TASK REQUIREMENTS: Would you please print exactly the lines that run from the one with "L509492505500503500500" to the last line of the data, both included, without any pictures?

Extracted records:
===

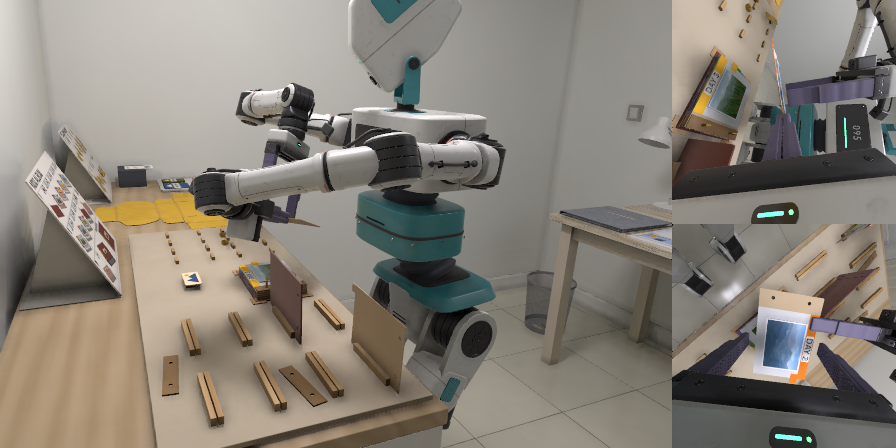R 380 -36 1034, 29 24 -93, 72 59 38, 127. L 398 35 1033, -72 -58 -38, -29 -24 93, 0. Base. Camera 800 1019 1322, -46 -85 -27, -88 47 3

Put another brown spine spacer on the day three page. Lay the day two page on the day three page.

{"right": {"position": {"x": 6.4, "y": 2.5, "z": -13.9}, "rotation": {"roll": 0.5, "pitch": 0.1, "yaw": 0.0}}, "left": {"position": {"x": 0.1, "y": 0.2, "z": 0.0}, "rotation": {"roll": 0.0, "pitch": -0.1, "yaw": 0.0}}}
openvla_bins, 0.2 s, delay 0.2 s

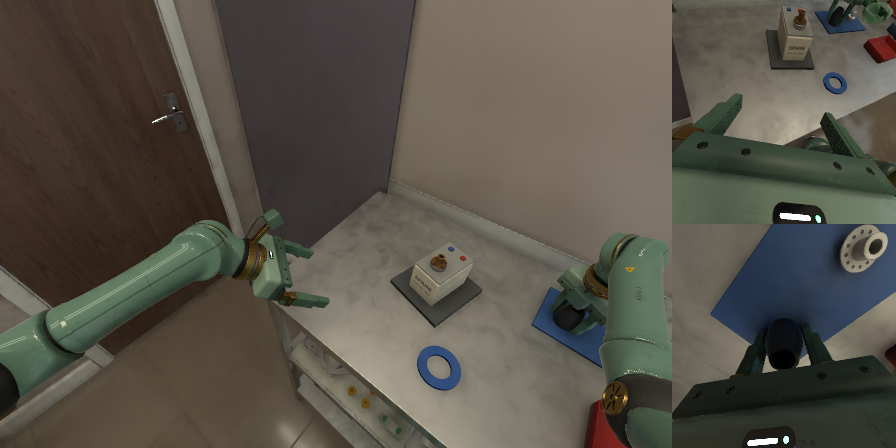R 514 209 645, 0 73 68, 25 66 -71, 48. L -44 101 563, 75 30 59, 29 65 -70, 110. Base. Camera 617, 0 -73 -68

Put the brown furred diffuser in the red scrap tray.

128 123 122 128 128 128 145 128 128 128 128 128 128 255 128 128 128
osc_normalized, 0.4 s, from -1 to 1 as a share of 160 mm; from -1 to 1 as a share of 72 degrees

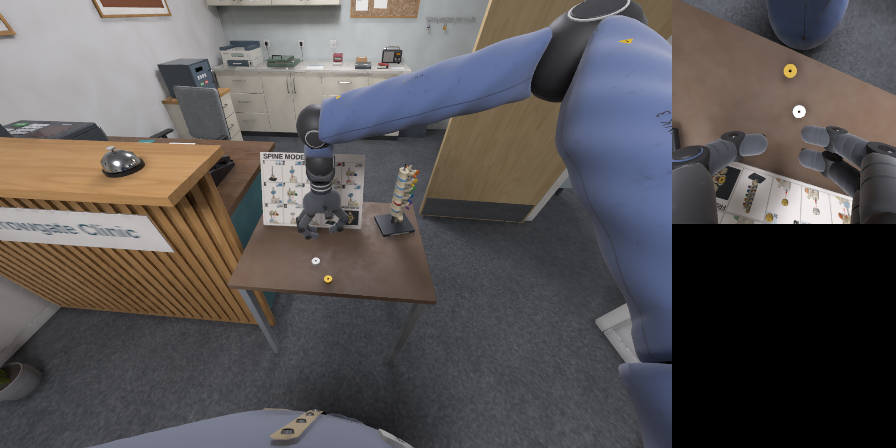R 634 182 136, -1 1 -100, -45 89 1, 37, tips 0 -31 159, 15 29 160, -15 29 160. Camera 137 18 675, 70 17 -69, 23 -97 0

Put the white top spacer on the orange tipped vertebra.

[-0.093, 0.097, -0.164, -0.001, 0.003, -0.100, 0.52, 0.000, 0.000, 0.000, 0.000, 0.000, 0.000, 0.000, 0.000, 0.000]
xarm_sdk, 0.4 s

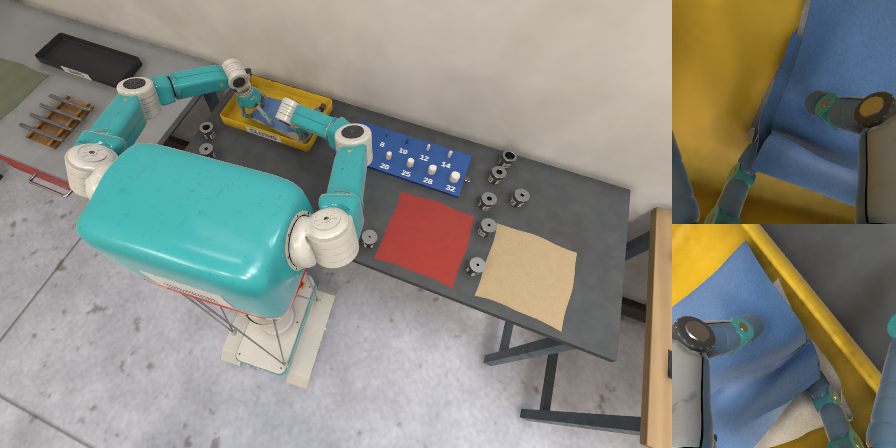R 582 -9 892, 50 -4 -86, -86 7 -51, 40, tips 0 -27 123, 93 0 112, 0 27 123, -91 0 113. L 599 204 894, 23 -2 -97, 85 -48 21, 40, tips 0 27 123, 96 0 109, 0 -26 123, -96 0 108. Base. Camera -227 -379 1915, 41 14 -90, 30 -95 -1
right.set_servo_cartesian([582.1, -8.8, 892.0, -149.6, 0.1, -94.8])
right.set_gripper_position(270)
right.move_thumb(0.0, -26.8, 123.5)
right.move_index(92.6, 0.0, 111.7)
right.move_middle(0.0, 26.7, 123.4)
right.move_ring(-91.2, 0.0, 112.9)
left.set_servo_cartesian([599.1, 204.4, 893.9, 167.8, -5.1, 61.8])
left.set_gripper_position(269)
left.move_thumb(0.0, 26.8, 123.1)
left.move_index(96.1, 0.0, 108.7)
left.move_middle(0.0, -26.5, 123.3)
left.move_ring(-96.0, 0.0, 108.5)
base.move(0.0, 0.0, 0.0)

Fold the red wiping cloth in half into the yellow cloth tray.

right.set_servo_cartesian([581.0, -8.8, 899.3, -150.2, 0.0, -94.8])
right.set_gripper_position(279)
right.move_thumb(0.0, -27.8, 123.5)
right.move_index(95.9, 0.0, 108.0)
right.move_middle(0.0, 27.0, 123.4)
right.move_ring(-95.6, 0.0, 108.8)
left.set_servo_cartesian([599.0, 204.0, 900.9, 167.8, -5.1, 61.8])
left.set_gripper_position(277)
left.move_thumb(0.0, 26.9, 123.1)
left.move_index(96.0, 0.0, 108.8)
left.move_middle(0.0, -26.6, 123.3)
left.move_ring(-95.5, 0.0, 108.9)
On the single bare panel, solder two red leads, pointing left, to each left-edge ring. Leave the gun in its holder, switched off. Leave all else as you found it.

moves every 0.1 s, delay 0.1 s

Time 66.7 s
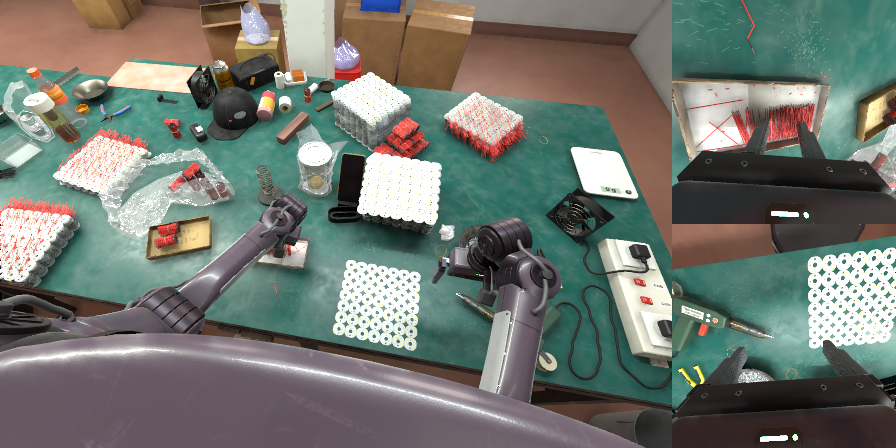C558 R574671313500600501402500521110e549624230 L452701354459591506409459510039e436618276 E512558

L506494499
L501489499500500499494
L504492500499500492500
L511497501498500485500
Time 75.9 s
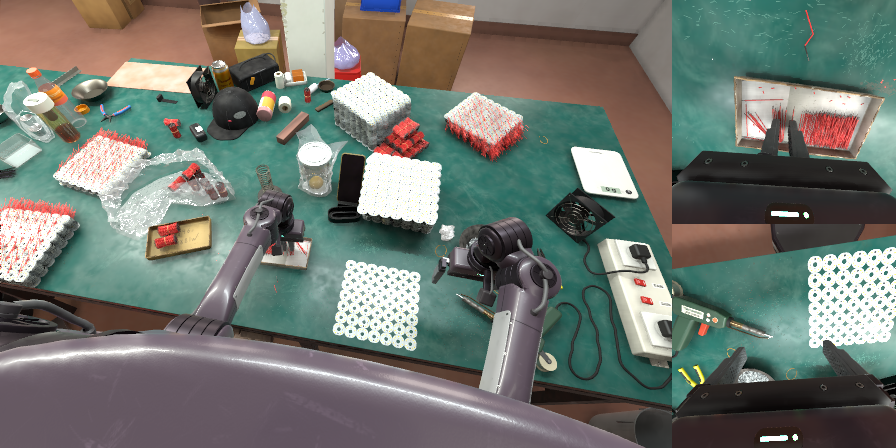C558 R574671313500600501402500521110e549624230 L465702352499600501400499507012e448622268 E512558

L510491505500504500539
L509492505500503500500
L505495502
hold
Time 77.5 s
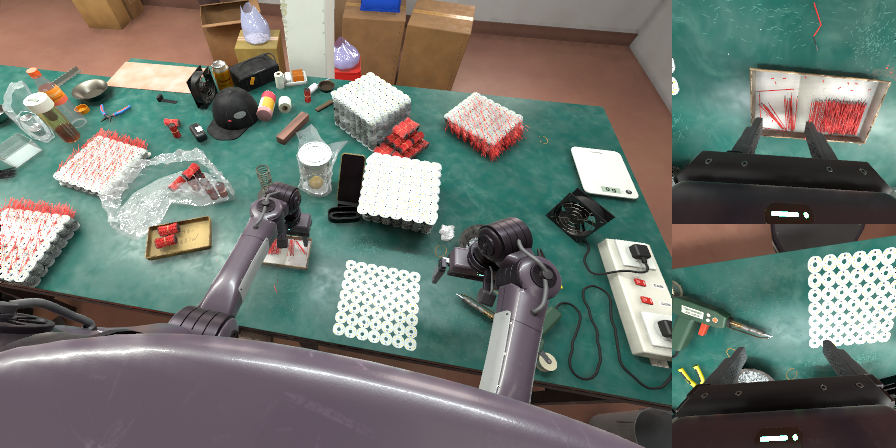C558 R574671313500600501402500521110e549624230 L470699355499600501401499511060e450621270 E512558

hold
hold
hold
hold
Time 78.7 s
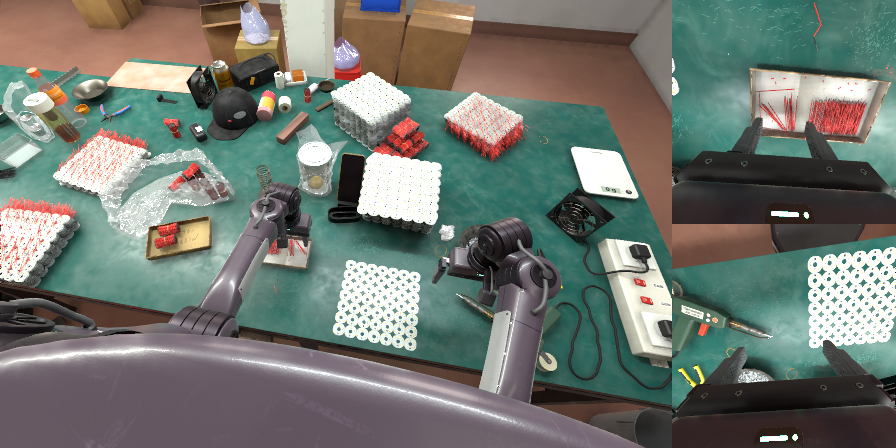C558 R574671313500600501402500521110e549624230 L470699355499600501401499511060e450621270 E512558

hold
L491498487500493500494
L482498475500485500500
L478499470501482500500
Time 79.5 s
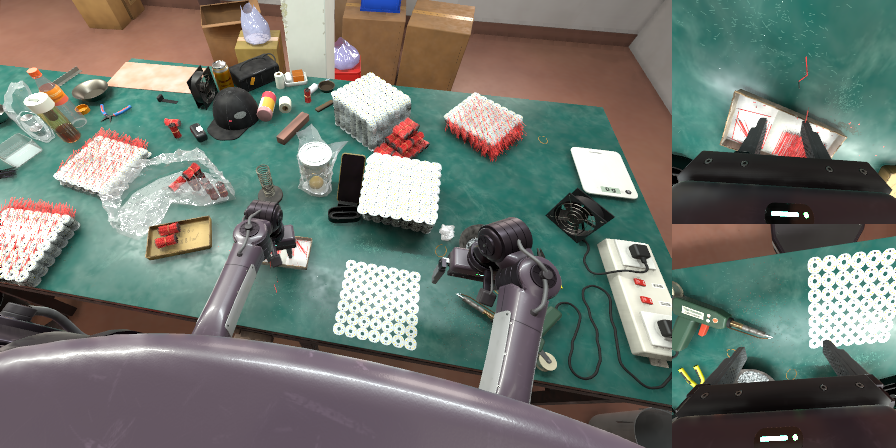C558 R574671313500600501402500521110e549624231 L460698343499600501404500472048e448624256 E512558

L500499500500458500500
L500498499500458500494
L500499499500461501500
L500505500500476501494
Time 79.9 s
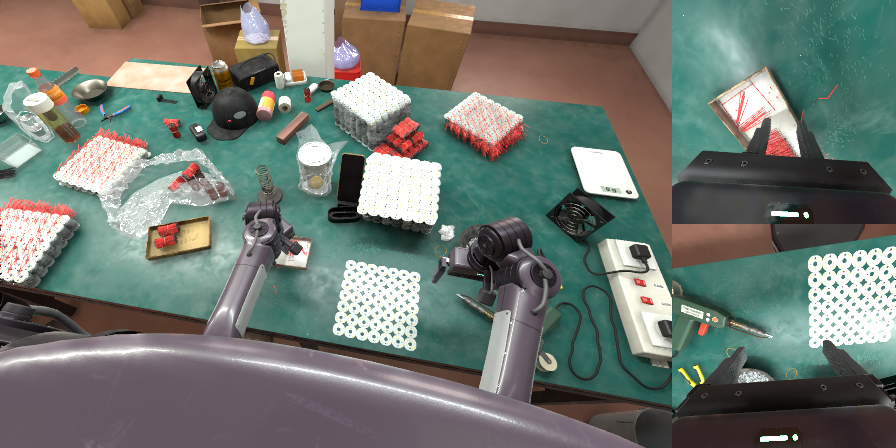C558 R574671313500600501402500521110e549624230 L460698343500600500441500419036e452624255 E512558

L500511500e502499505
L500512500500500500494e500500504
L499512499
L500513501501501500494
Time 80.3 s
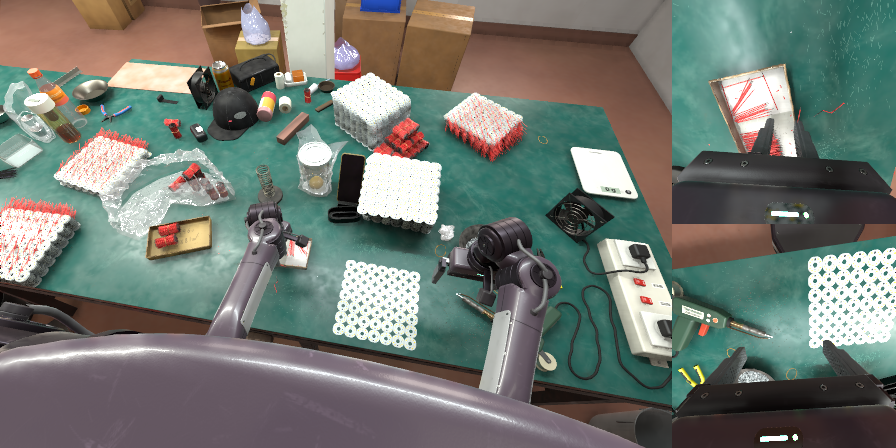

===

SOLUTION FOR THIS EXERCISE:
L509492505500503500500
L505495502
hold
Time 77.5 s
C558 R574671313500600501402500521110e549624230 L470699355499600501401499511060e450621270 E512558

hold
hold
hold
hold
Time 78.7 s
C558 R574671313500600501402500521110e549624230 L470699355499600501401499511060e450621270 E512558

hold
L491498487500493500494
L482498475500485500500
L478499470501482500500
Time 79.5 s
C558 R574671313500600501402500521110e549624231 L460698343499600501404500472048e448624256 E512558

L500499500500458500500
L500498499500458500494
L500499499500461501500
L500505500500476501494
Time 79.9 s
C558 R574671313500600501402500521110e549624230 L460698343500600500441500419036e452624255 E512558

L500511500e502499505
L500512500500500500494e500500504
L499512499
L500513501501501500494
Time 80.3 s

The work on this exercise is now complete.